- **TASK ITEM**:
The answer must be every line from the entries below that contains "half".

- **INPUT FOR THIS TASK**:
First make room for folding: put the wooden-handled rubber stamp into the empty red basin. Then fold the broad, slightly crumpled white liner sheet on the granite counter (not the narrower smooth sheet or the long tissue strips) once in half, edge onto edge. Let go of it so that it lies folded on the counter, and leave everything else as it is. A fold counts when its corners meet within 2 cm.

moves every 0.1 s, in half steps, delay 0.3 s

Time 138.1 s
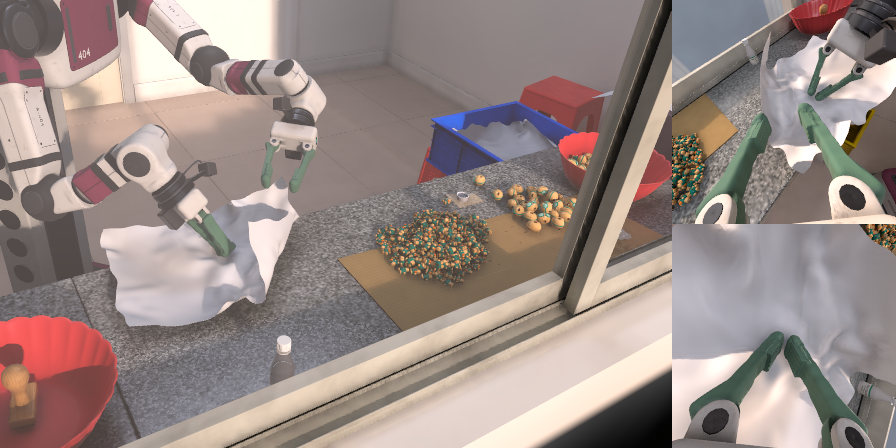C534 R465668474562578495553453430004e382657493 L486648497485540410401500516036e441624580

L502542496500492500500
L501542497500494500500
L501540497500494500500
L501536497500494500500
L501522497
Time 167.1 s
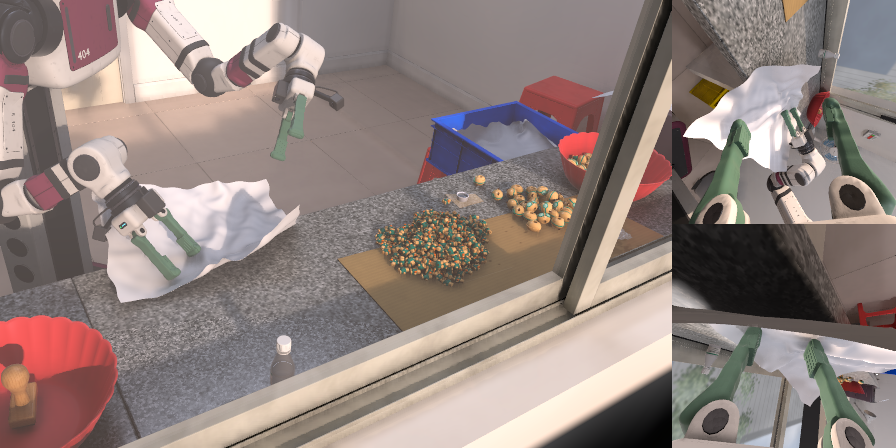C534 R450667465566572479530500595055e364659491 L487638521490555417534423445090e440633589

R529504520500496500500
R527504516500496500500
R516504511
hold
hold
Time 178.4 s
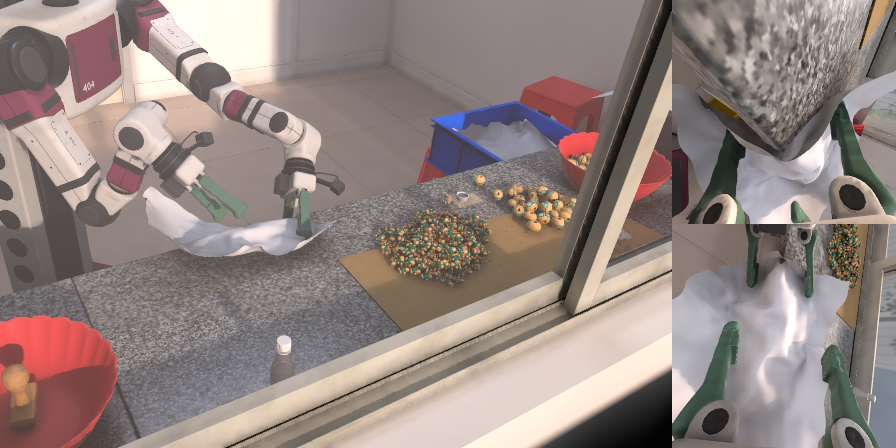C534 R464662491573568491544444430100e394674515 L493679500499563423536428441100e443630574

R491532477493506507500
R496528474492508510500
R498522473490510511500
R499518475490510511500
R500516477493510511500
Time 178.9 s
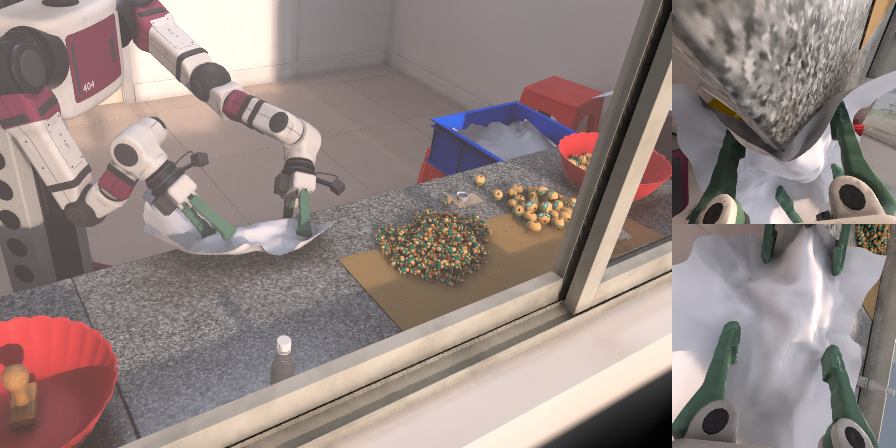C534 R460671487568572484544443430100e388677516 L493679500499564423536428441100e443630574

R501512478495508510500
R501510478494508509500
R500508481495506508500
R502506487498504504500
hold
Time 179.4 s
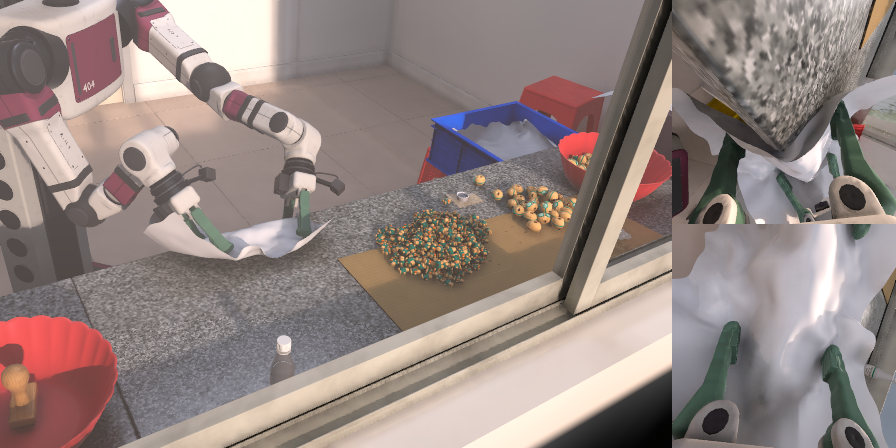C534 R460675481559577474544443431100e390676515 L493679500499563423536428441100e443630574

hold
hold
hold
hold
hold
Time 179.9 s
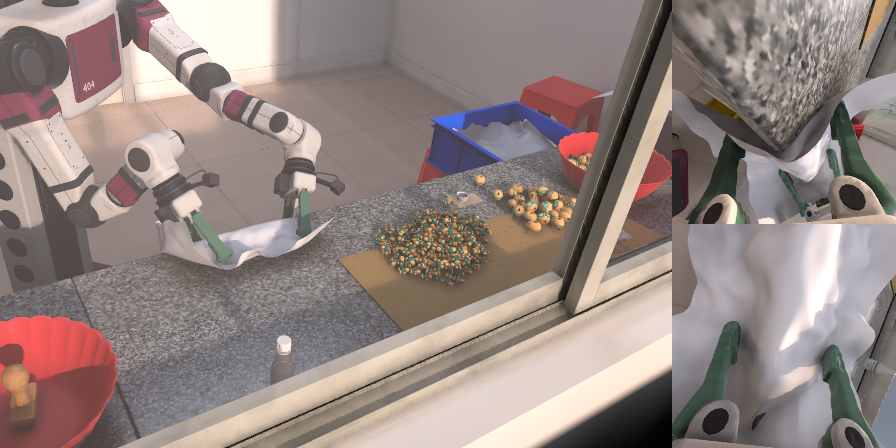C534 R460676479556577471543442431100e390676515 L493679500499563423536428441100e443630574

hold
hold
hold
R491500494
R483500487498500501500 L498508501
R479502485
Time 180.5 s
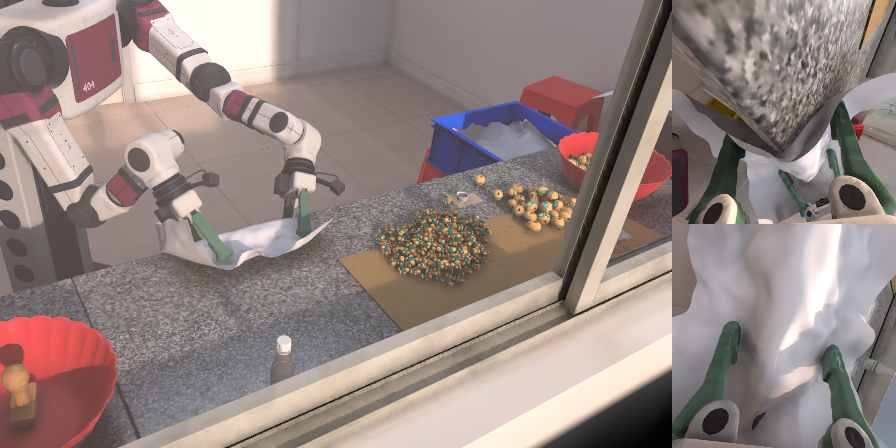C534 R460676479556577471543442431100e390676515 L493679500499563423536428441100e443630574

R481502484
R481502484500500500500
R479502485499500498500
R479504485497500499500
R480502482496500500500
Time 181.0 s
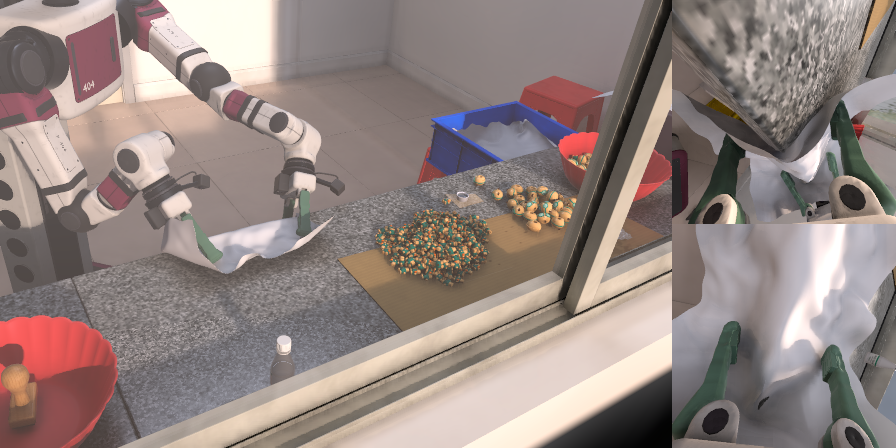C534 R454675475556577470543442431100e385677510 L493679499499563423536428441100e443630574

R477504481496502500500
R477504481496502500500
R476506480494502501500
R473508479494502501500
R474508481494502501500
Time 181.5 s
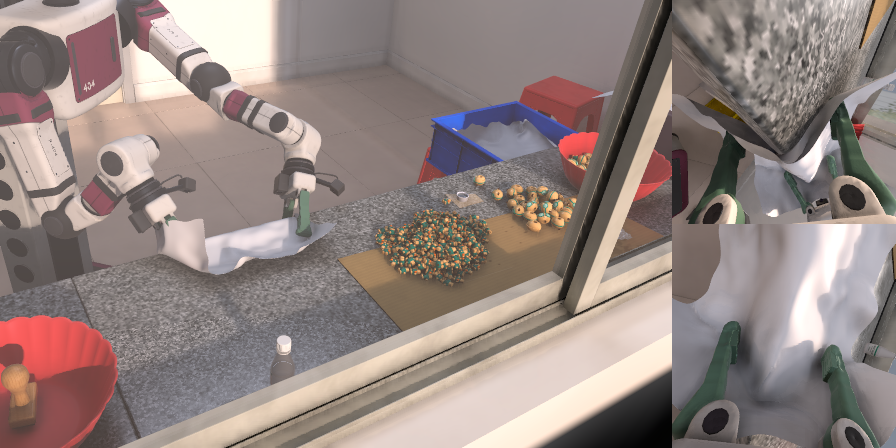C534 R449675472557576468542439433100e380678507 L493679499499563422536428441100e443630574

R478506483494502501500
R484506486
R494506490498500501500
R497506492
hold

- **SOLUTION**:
First make room for folding: put the wooden-handled rubber stamp into the empty red basin. Then fold the broad, slightly crumpled white liner sheet on the granite counter (not the narrower smooth sheet or the long tissue strips) once in half, edge onto edge. Let go of it so that it lies folded on the counter, and leave everything else as it is. A fold counts when its corners meet within 2 cm.
moves every 0.1 s, in half steps, delay 0.3 s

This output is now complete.